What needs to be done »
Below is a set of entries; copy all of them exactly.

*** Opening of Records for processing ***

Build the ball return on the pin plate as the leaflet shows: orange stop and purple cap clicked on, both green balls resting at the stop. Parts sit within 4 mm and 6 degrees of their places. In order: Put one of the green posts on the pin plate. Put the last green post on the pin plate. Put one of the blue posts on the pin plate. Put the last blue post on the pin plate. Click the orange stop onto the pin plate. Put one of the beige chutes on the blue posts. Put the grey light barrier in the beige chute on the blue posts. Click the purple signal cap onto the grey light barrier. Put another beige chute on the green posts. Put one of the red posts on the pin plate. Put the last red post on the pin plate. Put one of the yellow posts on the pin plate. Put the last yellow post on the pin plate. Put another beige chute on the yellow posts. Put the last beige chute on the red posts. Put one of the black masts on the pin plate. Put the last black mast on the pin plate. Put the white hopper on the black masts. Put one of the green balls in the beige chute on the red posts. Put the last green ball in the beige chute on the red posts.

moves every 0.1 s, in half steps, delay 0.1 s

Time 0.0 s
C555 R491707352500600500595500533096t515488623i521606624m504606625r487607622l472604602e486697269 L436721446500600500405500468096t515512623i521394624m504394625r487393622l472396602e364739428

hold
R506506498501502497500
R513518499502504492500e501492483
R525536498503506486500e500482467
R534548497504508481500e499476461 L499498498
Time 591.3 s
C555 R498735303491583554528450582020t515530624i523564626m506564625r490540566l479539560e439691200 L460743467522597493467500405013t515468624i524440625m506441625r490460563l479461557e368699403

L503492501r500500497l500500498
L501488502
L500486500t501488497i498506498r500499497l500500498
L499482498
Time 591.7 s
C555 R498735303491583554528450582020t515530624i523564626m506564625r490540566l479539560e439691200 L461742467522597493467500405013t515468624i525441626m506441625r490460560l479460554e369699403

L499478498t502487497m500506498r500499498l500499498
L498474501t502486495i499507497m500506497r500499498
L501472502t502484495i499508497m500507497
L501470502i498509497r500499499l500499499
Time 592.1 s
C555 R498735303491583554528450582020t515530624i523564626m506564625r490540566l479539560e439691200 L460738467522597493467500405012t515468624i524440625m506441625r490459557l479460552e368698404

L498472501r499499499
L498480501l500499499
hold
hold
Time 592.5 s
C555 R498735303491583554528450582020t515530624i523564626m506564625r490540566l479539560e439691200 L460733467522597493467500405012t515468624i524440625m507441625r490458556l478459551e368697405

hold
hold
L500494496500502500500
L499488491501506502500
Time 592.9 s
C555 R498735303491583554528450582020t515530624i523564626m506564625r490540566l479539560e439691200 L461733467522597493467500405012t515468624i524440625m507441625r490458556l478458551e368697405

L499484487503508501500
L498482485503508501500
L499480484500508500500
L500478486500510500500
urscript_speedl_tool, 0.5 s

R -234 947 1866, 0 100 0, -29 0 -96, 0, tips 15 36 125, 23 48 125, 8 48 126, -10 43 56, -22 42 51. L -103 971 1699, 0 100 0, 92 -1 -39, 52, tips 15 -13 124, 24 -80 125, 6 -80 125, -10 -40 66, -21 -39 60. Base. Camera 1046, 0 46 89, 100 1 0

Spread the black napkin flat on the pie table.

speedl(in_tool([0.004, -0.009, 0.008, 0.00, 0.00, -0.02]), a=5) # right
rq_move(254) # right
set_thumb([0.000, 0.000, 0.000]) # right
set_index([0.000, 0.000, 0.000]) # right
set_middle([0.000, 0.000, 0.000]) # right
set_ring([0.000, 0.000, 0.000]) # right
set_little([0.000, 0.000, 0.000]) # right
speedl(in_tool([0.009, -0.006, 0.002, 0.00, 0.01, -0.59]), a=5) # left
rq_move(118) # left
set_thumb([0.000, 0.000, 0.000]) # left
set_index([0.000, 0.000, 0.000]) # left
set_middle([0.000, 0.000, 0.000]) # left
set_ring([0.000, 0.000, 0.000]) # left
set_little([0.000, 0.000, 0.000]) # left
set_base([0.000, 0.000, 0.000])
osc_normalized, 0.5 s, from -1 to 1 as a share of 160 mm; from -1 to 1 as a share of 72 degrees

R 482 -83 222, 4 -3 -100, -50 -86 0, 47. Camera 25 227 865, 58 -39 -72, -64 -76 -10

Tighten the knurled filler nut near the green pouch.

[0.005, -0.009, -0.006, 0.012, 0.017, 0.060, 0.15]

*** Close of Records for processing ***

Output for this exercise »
Build the ball return on the pin plate as the leaflet shows: orange stop and purple cap clicked on, both green balls resting at the stop. Parts sit within 4 mm and 6 degrees of their places. In order: Put one of the green posts on the pin plate. Put the last green post on the pin plate. Put one of the blue posts on the pin plate. Put the last blue post on the pin plate. Click the orange stop onto the pin plate. Put one of the beige chutes on the blue posts. Put the grey light barrier in the beige chute on the blue posts. Click the purple signal cap onto the grey light barrier. Put another beige chute on the green posts. Put one of the red posts on the pin plate. Put the last red post on the pin plate. Put one of the yellow posts on the pin plate. Put the last yellow post on the pin plate. Put another beige chute on the yellow posts. Put the last beige chute on the red posts. Put one of the black masts on the pin plate. Put the last black mast on the pin plate. Put the white hopper on the black masts. Put one of the green balls in the beige chute on the red posts. Put the last green ball in the beige chute on the red posts.

moves every 0.1 s, in half steps, delay 0.1 s

Time 0.0 s
C555 R491707352500600500595500533096t515488623i521606624m504606625r487607622l472604602e486697269 L436721446500600500405500468096t515512623i521394624m504394625r487393622l472396602e364739428

hold
R506506498501502497500
R513518499502504492500e501492483
R525536498503506486500e500482467
R534548497504508481500e499476461 L499498498
Time 591.3 s
C555 R498735303491583554528450582020t515530624i523564626m506564625r490540566l479539560e439691200 L460743467522597493467500405013t515468624i524440625m506441625r490460563l479461557e368699403

L503492501r500500497l500500498
L501488502
L500486500t501488497i498506498r500499497l500500498
L499482498
Time 591.7 s
C555 R498735303491583554528450582020t515530624i523564626m506564625r490540566l479539560e439691200 L461742467522597493467500405013t515468624i525441626m506441625r490460560l479460554e369699403

L499478498t502487497m500506498r500499498l500499498
L498474501t502486495i499507497m500506497r500499498
L501472502t502484495i499508497m500507497
L501470502i498509497r500499499l500499499
Time 592.1 s
C555 R498735303491583554528450582020t515530624i523564626m506564625r490540566l479539560e439691200 L460738467522597493467500405012t515468624i524440625m506441625r490459557l479460552e368698404

L498472501r499499499
L498480501l500499499
hold
hold
Time 592.5 s
C555 R498735303491583554528450582020t515530624i523564626m506564625r490540566l479539560e439691200 L460733467522597493467500405012t515468624i524440625m507441625r490458556l478459551e368697405

hold
hold
L500494496500502500500
L499488491501506502500
Time 592.9 s
C555 R498735303491583554528450582020t515530624i523564626m506564625r490540566l479539560e439691200 L461733467522597493467500405012t515468624i524440625m507441625r490458556l478458551e368697405

L499484487503508501500
L498482485503508501500
L499480484500508500500
L500478486500510500500
urscript_speedl_tool, 0.5 s

R -234 947 1866, 0 100 0, -29 0 -96, 0, tips 15 36 125, 23 48 125, 8 48 126, -10 43 56, -22 42 51. L -103 971 1699, 0 100 0, 92 -1 -39, 52, tips 15 -13 124, 24 -80 125, 6 -80 125, -10 -40 66, -21 -39 60. Base. Camera 1046, 0 46 89, 100 1 0

Spread the black napkin flat on the pie table.

speedl(in_tool([0.004, -0.009, 0.008, 0.00, 0.00, -0.02]), a=5) # right
rq_move(254) # right
set_thumb([0.000, 0.000, 0.000]) # right
set_index([0.000, 0.000, 0.000]) # right
set_middle([0.000, 0.000, 0.000]) # right
set_ring([0.000, 0.000, 0.000]) # right
set_little([0.000, 0.000, 0.000]) # right
speedl(in_tool([0.009, -0.006, 0.002, 0.00, 0.01, -0.59]), a=5) # left
rq_move(118) # left
set_thumb([0.000, 0.000, 0.000]) # left
set_index([0.000, 0.000, 0.000]) # left
set_middle([0.000, 0.000, 0.000]) # left
set_ring([0.000, 0.000, 0.000]) # left
set_little([0.000, 0.000, 0.000]) # left
set_base([0.000, 0.000, 0.000])
osc_normalized, 0.5 s, from -1 to 1 as a share of 160 mm; from -1 to 1 as a share of 72 degrees

R 482 -83 222, 4 -3 -100, -50 -86 0, 47. Camera 25 227 865, 58 -39 -72, -64 -76 -10

Tighten the knurled filler nut near the green pouch.

[0.005, -0.009, -0.006, 0.012, 0.017, 0.060, 0.15]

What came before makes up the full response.